The risk of sentencing children to death becomes more pronounced when the judiciary fails to ensure that the burden of proof for establishing a juvenile’s age falls on the state. Such standards were established by the Committee on the Rights of the Child in its 10th General Comment where the Committee stated: “If there is no proof of age, the child is entitled to a reliable medical or social investigation that may establish his/her age and, in the case of conflict or inconclusive evidence, the child shall have the right to the rule of the benefit of the doubt.”  In other words, in case of doubt as to a defendant’s actual age, the court must observe and extend the presumption of innocence and the doubt shall be interpreted in favor of the suspect.

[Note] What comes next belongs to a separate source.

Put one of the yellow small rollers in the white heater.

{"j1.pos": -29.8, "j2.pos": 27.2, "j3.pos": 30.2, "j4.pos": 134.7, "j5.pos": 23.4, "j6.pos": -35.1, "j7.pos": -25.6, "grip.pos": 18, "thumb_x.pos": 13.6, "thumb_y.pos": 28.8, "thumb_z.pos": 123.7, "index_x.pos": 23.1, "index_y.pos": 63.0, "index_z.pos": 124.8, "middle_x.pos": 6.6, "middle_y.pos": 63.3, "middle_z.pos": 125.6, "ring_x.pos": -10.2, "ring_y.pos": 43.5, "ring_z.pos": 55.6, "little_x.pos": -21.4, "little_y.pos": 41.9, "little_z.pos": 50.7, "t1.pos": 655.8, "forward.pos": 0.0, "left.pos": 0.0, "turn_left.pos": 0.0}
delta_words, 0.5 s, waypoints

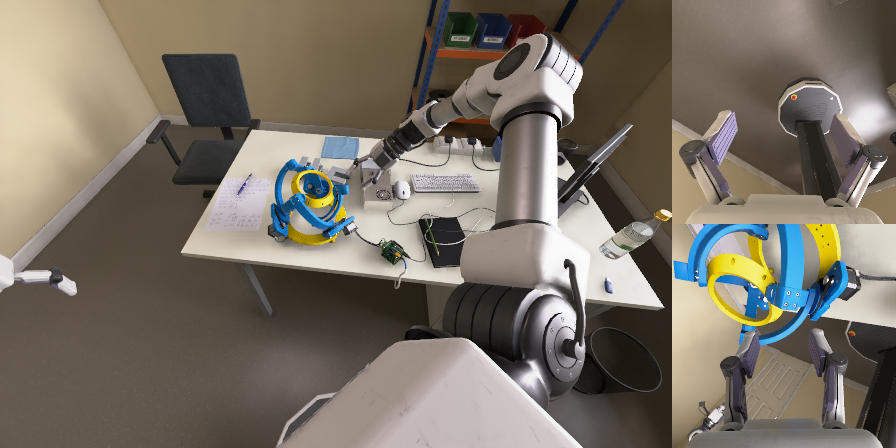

However, as was documented by HRW, in many cases the Yemeni courts and the justice system in general failed to observe these well-established international standards and chose to ignore the claims and the evidence raised by juveniles, making it virtually impossible, without the existence of official documents, to convince the court of the juvenile’s age at the time of the crime. By doing so, the justice system denies children the protection of Yemen’s law forbidding the imposition of the death penalty on juvenile offenders. By denying them their right to prove their age, the court fails its obligation to protect and observe the right of minors not to be sentenced as adults, in accordance with article 31 of the Yemeni Evidence Law that clearly states: “A person does not have a full criminal liability if he was less than eighteen at the time of the committed act, and if the age of the accused cannot be established the judge must estimate his age with help of an expert.

Finally, the HRW report shows that some of these juveniles were sentenced to death based on confessions that were extracted by torture and cruel and degrading treatment. This practice must stop immediately. Yemen’s government and its judiciary must discharge their responsibility to protect children in conflict with the law. They must investigate the allegations of widespread torture in its prisons and during police investigations. The government should also re-open all criminal cases which ended with death sentences for alleged juvenile offenders.